Мне сказали, что я арестован. Было три часа ночи, и на них была форма полиции. Но привезли меня не в тюрьму, а в какую-то больницу. Может, в тюремную больницу?

Я был заперт, в двери волчок, ни одного окна, в потолке лампы дневного света, но это была не камера, а одиночная палата. Даже пахло больницей.

Никто меня не допрашивал, меня не били. Никакого видимого насилия. Снотворное мне дали с едой или питьем. Но в лаборатории я очнулся... Я лежал на столе, вокруг что-то делали врачи в обычных марлевых масках, какие надевают перед операцией. И хотя я буквально засыпал, я стал протестовать. Мне сказали: «Не волнуйтесь, вам не сделают ничего плохого. Вы убедитесь в этом потом».

— Что вы хотите со мной делать? — закричал я.— Я не разрешаю меня оперировать. Вы ответите за это!

— Но вас никто не собирается оперировать,— возразил человек в марлевой маске. Я почувствовал укол и уснул.

Я проснулся опять в своей палате, у меня ничего не болело. Я ощупал себя. Нигде ни следа операции. Я только ужасно хотел спать и уснул, несколько успокоенный.

Не знаю, где я был и сколько там был. Я не знал, что вокруг моего имени поднялся во всем мире такой шум...

Окончательно я пришел в себя в пригородной аптеке, куда меня доставили какие-то люди, по их словам подобравшие меня на дороге.

Я назвал свое имя, и через какие-нибудь десять минут аптеку заполнили взволнованные репортеры.

Сначала я чувствовал себя как будто ничего... Я только удивился, что вызываю такой интерес к своей персоне.

Мне стали задавать вопросы. Я рассказал то, что и вам, больше ведь я ничего не знал. А затем... было задано несколько вопросов. О моих взглядах на те или иные проблемы нашего времени, и я... почувствовал неладное.

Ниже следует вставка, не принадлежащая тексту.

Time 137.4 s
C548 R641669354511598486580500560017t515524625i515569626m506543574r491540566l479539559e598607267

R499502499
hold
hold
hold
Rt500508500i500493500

— Уилки, милый, не надо об этом! — вскричал астрофизик с ужасом.

— Потерпи. Ты должен знать. Я чувствовал... я мыслил не так, как всегда. О! Как я был благодушен! Как миролюбиво настроен ко всему, что творится вокруг... Технократическая олигархия? Ее всевластие? Но они же пекутся о будущем Америки. Они знают, что делают. Они, право же, хорошие парни! Непонятно, почему я за них не голосовал... И вообще, мое дело сторона. Я маленький человек. Была бы работа да девчонка в придачу... Я ужасался своим словам!..

— Не надо, Уилки, прошу тебя!

— Уже все... Вот тогда со мной начался первый припадок. Меня доставили в клинику. Память мне пока не изменила. Но в глубине души я удивляюсь самому себе. Чего мне, собственно, нужно? Что я лезу на рожон? Я — маленький человек, клоун и мим. Как все, так и я. Разве мне больше всех надо? Ну, вступил в Коммунистическую партию США сдуру, по молодости лет, но не пора ли закругляться? Вот, дорогой брат, что у меня теперь на душе. Ты помнишь, что я говорил тебе в нашу первую встречу, когда мы с тобой проговорили всю ночь напролет. Тогда я рассуждал иначе, не так ли?